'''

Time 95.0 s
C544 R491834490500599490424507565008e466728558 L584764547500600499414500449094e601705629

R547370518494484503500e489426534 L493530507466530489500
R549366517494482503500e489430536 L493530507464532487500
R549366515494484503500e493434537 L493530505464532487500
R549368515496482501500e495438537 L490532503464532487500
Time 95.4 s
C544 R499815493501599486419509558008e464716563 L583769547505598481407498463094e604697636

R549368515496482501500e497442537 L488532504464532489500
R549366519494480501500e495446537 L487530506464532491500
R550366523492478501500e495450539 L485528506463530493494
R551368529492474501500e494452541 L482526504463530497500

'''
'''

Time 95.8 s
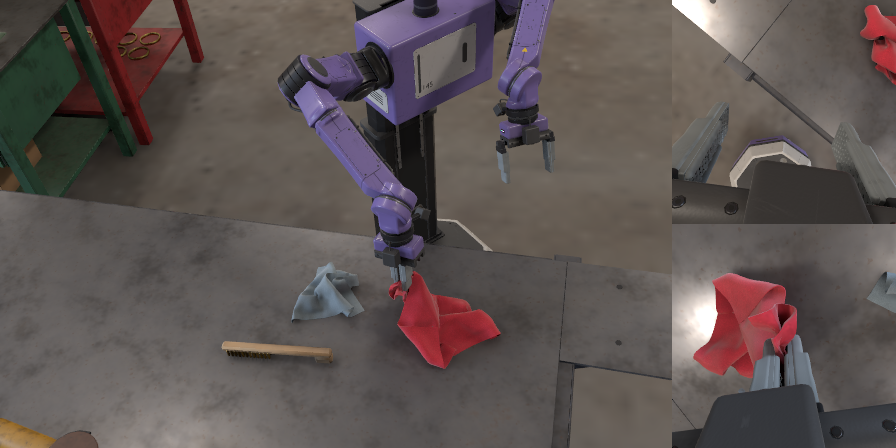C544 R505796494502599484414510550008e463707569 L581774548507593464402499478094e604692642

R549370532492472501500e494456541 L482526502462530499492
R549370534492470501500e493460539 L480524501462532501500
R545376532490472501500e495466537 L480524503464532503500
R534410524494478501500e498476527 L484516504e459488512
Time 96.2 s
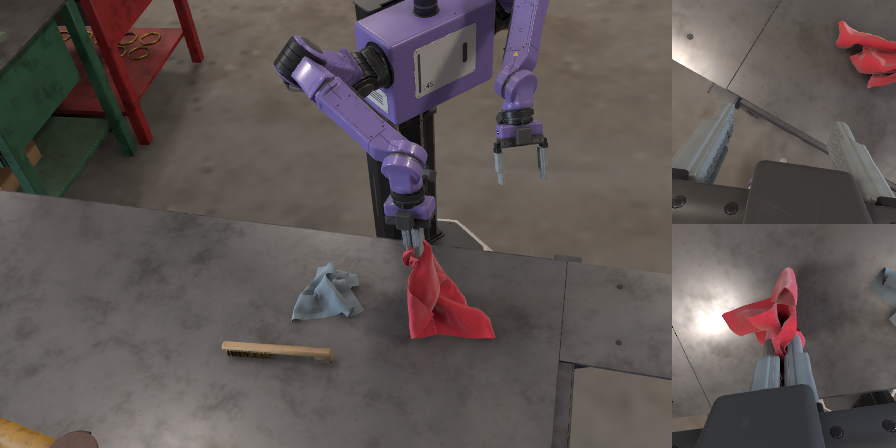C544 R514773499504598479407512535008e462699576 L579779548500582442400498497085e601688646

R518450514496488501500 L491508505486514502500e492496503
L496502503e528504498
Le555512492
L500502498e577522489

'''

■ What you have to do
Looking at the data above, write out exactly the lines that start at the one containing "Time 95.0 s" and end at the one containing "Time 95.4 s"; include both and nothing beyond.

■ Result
Time 95.0 s
C544 R491834490500599490424507565008e466728558 L584764547500600499414500449094e601705629

R547370518494484503500e489426534 L493530507466530489500
R549366517494482503500e489430536 L493530507464532487500
R549366515494484503500e493434537 L493530505464532487500
R549368515496482501500e495438537 L490532503464532487500
Time 95.4 s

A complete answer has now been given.